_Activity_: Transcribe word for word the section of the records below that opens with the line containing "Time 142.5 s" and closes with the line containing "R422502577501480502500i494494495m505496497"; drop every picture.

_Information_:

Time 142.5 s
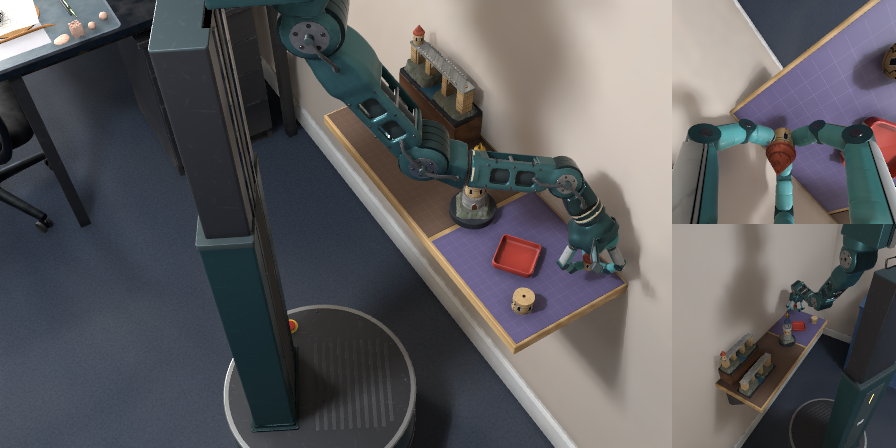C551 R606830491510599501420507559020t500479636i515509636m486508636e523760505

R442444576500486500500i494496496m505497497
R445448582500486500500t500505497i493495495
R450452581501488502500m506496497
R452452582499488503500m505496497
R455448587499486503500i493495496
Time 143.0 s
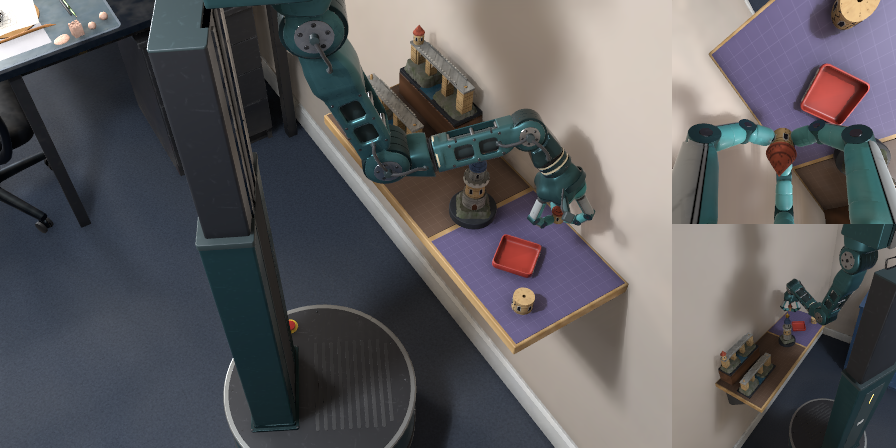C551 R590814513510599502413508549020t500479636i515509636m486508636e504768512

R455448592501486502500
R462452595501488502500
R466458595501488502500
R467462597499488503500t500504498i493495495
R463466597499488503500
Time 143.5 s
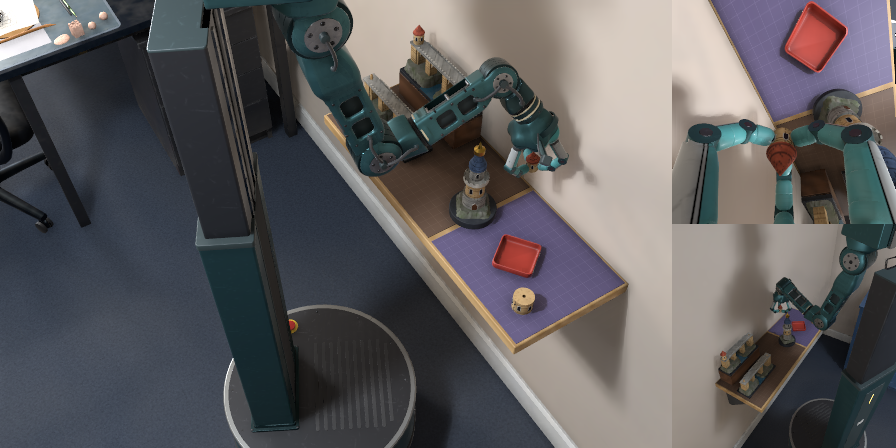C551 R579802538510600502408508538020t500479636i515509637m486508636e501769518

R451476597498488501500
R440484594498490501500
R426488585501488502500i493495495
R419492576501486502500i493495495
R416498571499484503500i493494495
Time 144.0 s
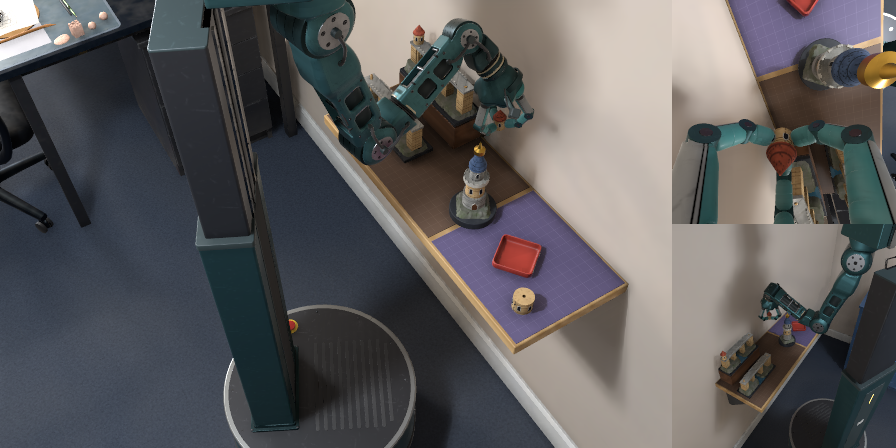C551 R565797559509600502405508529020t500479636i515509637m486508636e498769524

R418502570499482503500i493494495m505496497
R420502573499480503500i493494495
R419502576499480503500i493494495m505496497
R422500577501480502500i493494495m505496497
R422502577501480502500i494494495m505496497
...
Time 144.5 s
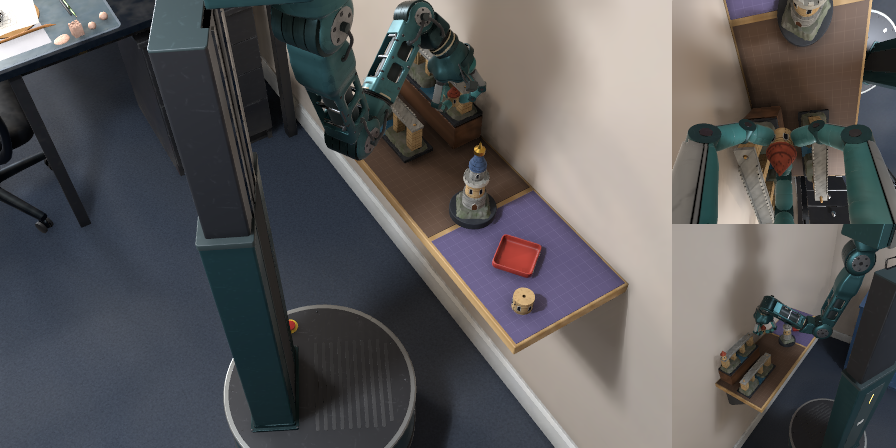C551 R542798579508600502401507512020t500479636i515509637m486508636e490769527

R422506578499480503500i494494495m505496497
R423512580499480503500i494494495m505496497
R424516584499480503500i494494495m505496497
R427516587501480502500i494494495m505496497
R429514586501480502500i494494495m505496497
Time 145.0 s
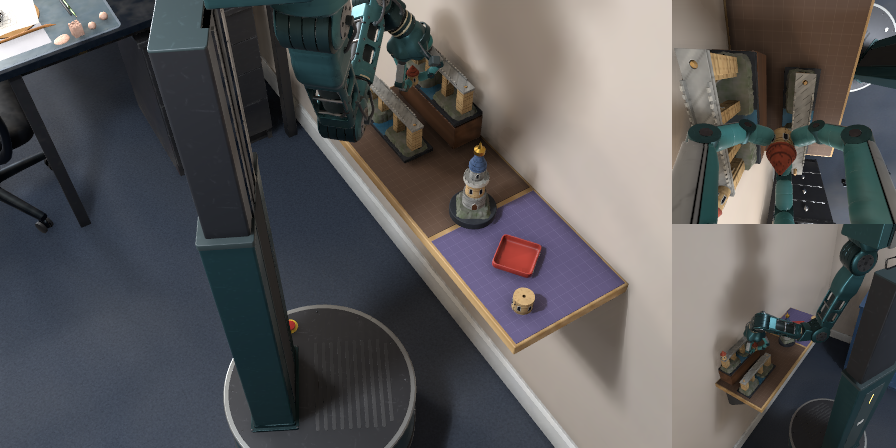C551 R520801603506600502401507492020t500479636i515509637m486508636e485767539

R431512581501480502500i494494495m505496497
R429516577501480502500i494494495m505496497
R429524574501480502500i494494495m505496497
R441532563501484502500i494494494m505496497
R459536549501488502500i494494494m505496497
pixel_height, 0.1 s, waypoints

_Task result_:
Time 142.5 s
C551 R606830491510599501420507559020t500479636i515509636m486508636e523760505

R442444576500486500500i494496496m505497497
R445448582500486500500t500505497i493495495
R450452581501488502500m506496497
R452452582499488503500m505496497
R455448587499486503500i493495496
Time 143.0 s
C551 R590814513510599502413508549020t500479636i515509636m486508636e504768512

R455448592501486502500
R462452595501488502500
R466458595501488502500
R467462597499488503500t500504498i493495495
R463466597499488503500
Time 143.5 s
C551 R579802538510600502408508538020t500479636i515509637m486508636e501769518

R451476597498488501500
R440484594498490501500
R426488585501488502500i493495495
R419492576501486502500i493495495
R416498571499484503500i493494495
Time 144.0 s
C551 R565797559509600502405508529020t500479636i515509637m486508636e498769524

R418502570499482503500i493494495m505496497
R420502573499480503500i493494495
R419502576499480503500i493494495m505496497
R422500577501480502500i493494495m505496497
R422502577501480502500i494494495m505496497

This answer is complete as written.